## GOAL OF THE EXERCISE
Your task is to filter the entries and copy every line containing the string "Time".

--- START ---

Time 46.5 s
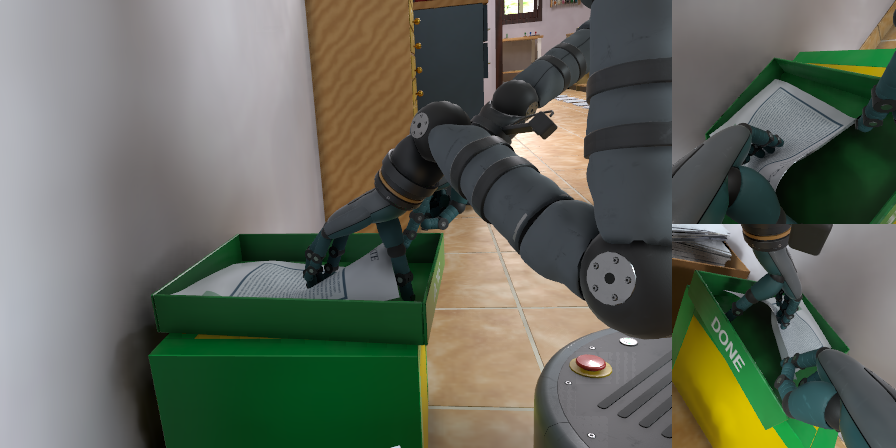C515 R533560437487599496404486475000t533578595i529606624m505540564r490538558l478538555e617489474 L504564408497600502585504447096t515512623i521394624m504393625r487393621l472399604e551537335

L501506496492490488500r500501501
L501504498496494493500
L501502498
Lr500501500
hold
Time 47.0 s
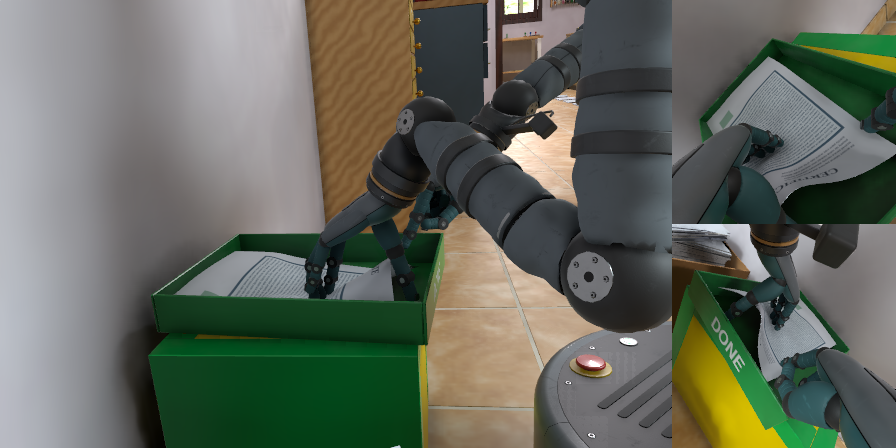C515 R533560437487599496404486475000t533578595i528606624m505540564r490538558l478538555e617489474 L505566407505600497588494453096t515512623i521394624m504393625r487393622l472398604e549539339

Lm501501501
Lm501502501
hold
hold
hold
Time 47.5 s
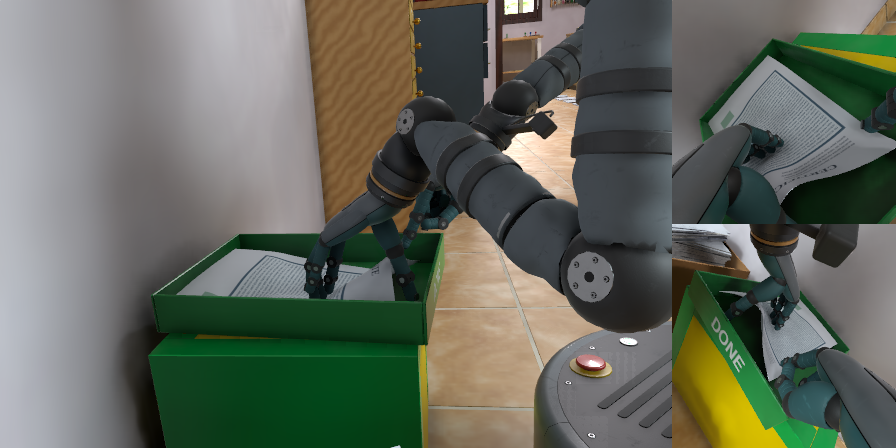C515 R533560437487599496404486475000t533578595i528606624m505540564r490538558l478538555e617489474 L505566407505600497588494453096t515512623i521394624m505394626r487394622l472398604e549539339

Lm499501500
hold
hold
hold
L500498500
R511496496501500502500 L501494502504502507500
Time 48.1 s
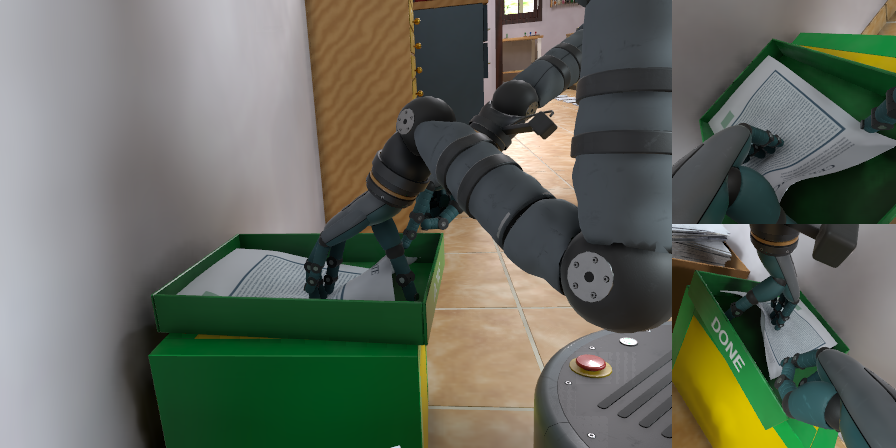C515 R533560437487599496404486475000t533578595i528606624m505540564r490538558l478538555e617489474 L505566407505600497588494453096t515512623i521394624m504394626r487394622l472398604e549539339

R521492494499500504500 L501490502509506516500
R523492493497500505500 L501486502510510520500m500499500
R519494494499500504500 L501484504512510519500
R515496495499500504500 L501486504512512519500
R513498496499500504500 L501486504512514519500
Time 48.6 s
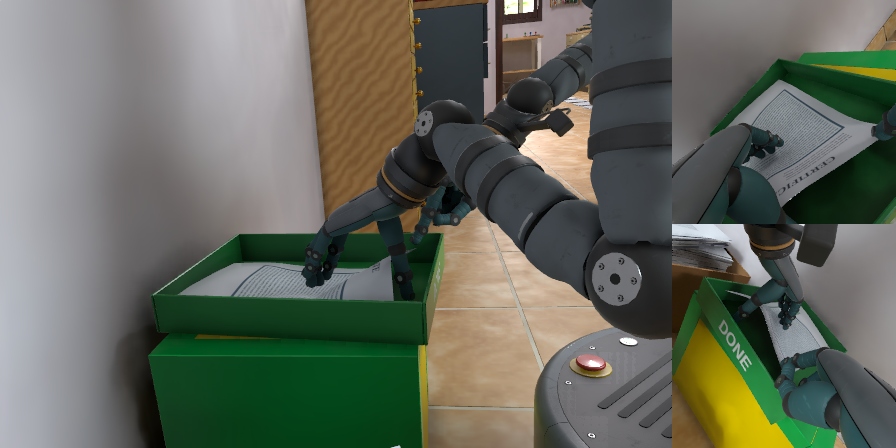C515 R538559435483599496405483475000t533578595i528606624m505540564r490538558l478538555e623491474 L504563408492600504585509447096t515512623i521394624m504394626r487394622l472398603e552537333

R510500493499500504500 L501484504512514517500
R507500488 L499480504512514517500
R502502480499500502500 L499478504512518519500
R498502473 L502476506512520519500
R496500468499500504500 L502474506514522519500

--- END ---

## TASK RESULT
Time 46.5 s
Time 47.0 s
Time 47.5 s
Time 48.1 s
Time 48.6 s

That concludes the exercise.